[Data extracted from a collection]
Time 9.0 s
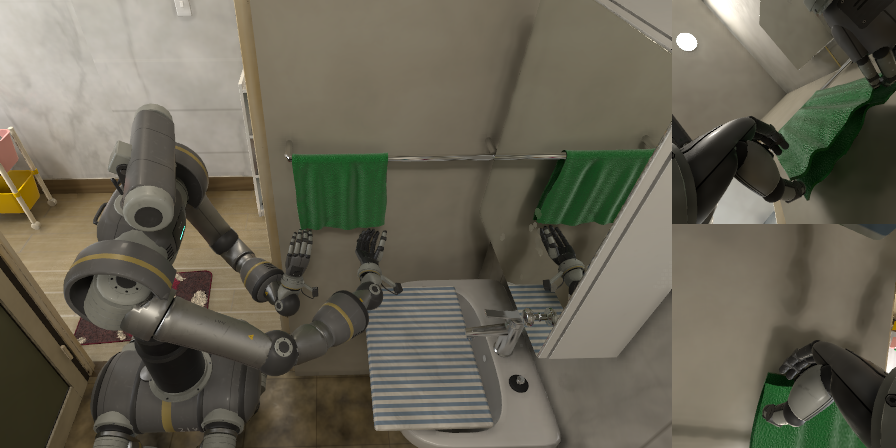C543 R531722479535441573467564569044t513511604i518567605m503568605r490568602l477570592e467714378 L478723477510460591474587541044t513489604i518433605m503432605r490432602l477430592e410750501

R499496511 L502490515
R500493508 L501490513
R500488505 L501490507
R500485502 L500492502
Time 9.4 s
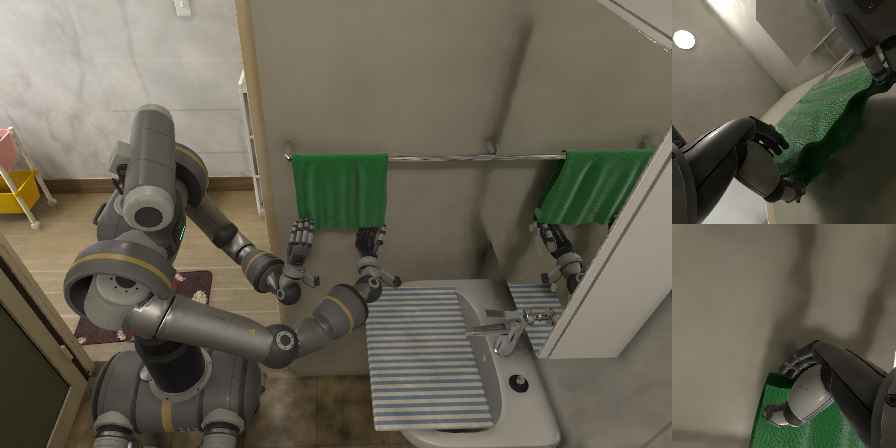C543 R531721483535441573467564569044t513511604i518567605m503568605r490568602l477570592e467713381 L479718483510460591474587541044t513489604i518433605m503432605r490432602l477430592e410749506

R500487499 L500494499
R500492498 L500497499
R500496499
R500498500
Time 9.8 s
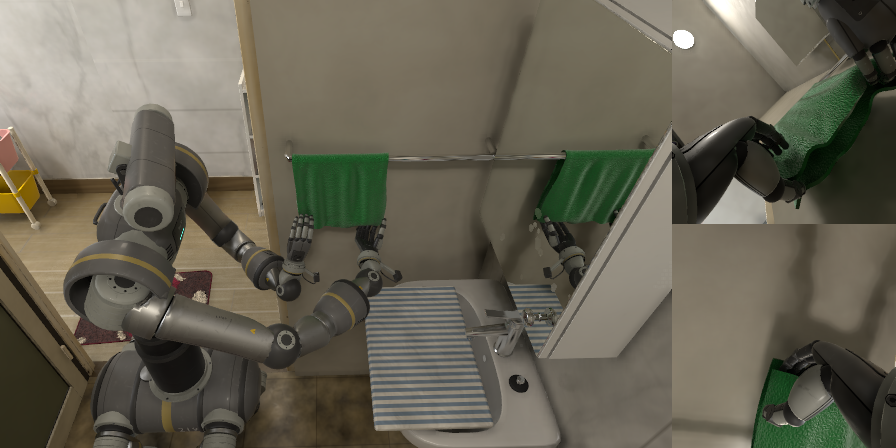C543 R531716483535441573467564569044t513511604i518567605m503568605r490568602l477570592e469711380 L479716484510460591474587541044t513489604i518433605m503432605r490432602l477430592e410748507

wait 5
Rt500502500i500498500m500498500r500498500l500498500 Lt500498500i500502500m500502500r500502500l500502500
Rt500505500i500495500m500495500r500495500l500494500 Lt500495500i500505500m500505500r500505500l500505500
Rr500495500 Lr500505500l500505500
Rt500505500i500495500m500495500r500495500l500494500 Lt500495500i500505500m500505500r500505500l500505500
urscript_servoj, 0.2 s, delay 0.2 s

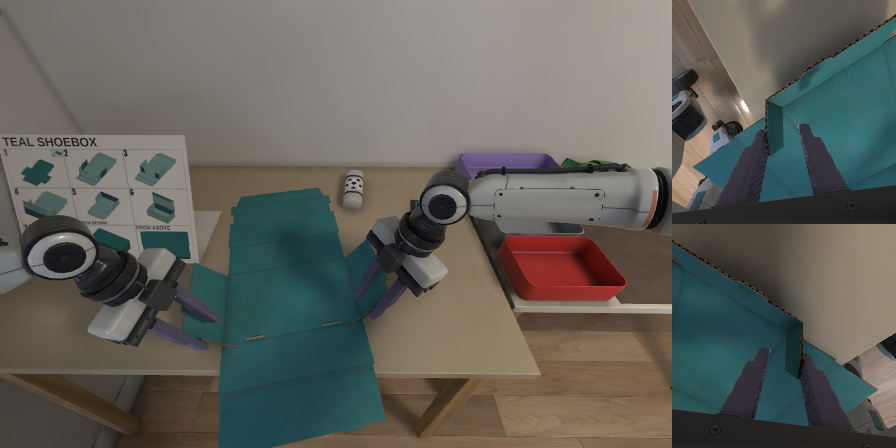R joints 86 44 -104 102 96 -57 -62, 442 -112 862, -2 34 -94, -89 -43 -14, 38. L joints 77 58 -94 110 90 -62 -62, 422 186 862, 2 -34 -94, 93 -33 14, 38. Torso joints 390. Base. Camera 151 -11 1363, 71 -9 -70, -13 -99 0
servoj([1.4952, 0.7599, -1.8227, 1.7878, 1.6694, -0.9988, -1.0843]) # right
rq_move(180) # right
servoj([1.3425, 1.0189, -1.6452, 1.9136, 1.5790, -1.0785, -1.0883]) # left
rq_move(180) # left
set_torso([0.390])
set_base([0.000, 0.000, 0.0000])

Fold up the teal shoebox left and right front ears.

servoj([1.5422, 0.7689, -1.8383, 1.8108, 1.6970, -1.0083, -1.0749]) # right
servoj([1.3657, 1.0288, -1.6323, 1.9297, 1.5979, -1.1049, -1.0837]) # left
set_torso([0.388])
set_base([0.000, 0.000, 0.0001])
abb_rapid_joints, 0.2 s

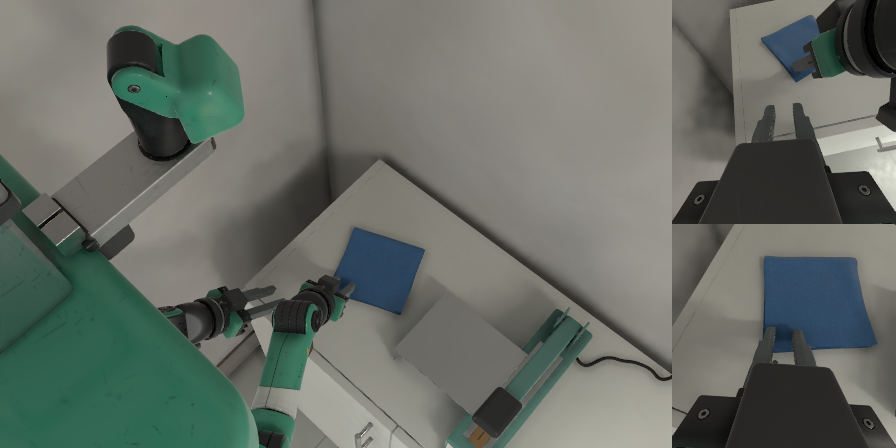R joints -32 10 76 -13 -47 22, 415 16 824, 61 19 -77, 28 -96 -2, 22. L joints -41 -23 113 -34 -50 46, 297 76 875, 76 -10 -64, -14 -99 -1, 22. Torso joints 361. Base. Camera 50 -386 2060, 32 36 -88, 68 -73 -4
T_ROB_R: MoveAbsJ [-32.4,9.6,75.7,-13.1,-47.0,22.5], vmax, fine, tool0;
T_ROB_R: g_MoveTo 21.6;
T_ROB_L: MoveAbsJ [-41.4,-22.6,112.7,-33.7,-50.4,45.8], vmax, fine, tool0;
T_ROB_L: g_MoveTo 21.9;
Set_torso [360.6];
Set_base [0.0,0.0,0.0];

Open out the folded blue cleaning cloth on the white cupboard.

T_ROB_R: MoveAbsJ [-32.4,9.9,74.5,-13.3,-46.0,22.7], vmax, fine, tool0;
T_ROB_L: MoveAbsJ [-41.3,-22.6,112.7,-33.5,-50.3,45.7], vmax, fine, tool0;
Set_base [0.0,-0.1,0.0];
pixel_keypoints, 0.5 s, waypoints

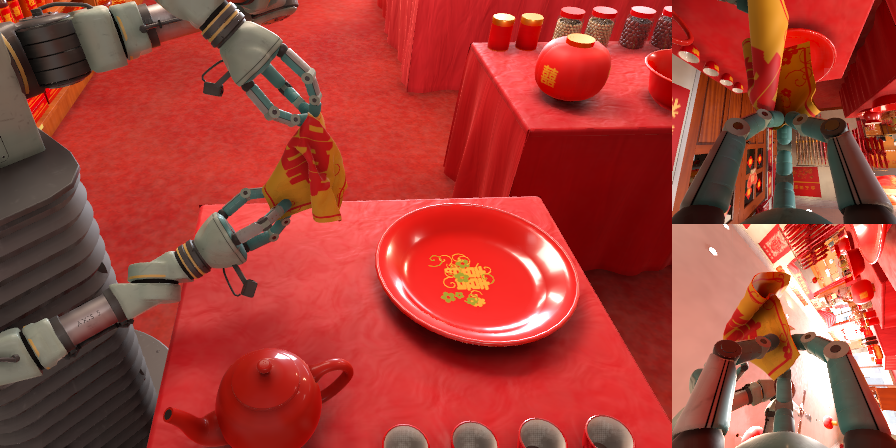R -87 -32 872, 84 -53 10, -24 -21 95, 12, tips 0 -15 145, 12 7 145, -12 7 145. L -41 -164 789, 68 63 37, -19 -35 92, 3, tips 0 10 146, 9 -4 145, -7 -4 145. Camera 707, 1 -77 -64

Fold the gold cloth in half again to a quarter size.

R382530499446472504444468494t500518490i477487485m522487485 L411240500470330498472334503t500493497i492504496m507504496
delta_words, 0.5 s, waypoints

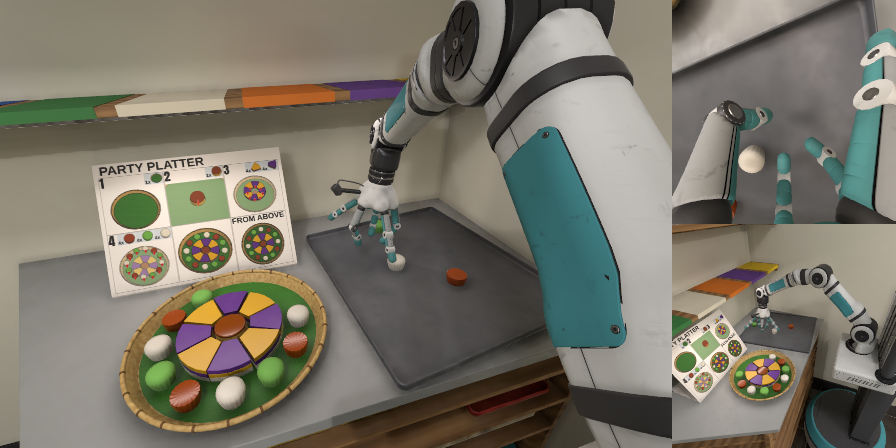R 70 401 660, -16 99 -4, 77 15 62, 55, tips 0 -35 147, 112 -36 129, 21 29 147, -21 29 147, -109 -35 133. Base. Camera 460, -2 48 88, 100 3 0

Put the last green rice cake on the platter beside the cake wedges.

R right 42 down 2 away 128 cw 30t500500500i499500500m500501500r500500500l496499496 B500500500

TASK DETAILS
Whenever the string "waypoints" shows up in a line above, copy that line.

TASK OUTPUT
pixel_keypoints, 0.5 s, waypoints
delta_words, 0.5 s, waypoints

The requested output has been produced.